Un follaza en el Castañeda

El Castañeda es de los pocos establecimientos que todavía guardan la esencia del granadinismo

Hoy, si Dios no le remedia (que espero que no lo remedie), iré a tomarme un follaza (o dos) a las bodegas Castañeda. No sé, es un ritual en mi vida que se ha convertido en tradición. Lo mismo que hacían los adultos de los años cincuenta, que se iban al Jandilla o a Los Leones después de comprobar que el dragón de La Tarasca no echaba fuego ni pollas. Me gusta el Castañeda porque es de los pocos establecimientos que todavía guardan la esencia del granadinismo, sobre todo hasta las dos de la tarde en que es invadido por las hordas de turistas a los que les han dicho que es un sitio que, como la Alhambra, hay que visitar.

La clientela de Las bodegas Castañeda es una muestra de la población globalizada, sin grandes estridencias y sabiendo cada uno cuando le ha llegado el turno. Los parroquianos locales van a primera hora, cuando abre el bar sobre las once y media o doce. Un poco antes se les ve revolotear por los alrededores como los guacharros en busca del nido. A las doce o doce y media ya hay una selección de granadinos auténticos que van a tomarse el vermú y probar el arroz recién hecho.

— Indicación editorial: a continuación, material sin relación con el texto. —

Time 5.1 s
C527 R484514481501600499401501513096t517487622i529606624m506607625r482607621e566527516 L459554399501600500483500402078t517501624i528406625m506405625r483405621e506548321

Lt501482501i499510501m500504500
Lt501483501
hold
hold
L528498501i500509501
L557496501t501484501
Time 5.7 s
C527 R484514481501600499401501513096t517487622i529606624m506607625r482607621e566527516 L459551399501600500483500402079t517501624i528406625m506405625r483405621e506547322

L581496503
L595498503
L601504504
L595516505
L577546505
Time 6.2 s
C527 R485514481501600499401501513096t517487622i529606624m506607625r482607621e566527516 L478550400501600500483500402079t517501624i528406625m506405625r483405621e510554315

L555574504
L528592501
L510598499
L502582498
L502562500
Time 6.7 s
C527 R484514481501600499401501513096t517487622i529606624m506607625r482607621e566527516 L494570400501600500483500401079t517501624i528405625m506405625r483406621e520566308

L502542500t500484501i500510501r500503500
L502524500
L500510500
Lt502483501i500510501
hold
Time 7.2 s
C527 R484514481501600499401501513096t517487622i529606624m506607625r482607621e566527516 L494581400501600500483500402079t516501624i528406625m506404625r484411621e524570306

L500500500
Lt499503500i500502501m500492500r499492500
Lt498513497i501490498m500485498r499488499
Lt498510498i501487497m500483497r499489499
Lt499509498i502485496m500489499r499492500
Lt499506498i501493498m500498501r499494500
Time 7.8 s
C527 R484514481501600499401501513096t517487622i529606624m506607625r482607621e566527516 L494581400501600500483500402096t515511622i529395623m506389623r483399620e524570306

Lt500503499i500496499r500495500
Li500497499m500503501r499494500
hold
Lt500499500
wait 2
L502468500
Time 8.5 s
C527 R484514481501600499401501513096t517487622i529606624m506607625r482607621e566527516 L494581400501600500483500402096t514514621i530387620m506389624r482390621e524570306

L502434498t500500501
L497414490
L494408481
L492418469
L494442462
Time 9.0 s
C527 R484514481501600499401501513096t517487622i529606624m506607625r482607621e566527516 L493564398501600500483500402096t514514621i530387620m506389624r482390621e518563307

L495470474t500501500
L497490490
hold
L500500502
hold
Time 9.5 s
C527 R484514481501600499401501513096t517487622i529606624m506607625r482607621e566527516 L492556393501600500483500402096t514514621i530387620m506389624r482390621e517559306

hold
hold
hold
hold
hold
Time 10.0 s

Hay muchos jubilados, como yo, que no queremos abandonar la tradición que este local ha impuesto. Luego, como digo, a partir de las dos, los nativos comienzan a dejar los huecos en la barra a los turistas.

Por alguna razón, que no sabría explicar, con su simple vistazo al personal podrías tener una idea de lo que es el mundo. Los asiáticos, que esperan con una sonrisa que les atienda la malafollá o la simpatía del camarero de turno; los europeos que miran la carta cara de no entender nada; los turistas patrios, que no se deciden por el vermú y la caña… Allí, el murmullo y los tonos de las conversaciones son la gasolina espiritual contra la monotonía de una vida. También tienen su encanto los vidrios de colores de las puertas, los vetustos toneles, la famosa cabeza del toro que dicen que mató a Frascuelo y hasta el cuadro de La Tortajada. Yo voy allí a menudo. A veces lo hago solo y a veces acompañado. Es en esa taberna, detrás de un vermú, un follaza o un calicasas, (bebidas tan genuinas como peligrosas) y detrás de una tapa de bacalao con tomate, donde me doy cuenta de que el mundo y yo estamos en armonía. ¡Feliz Corpus!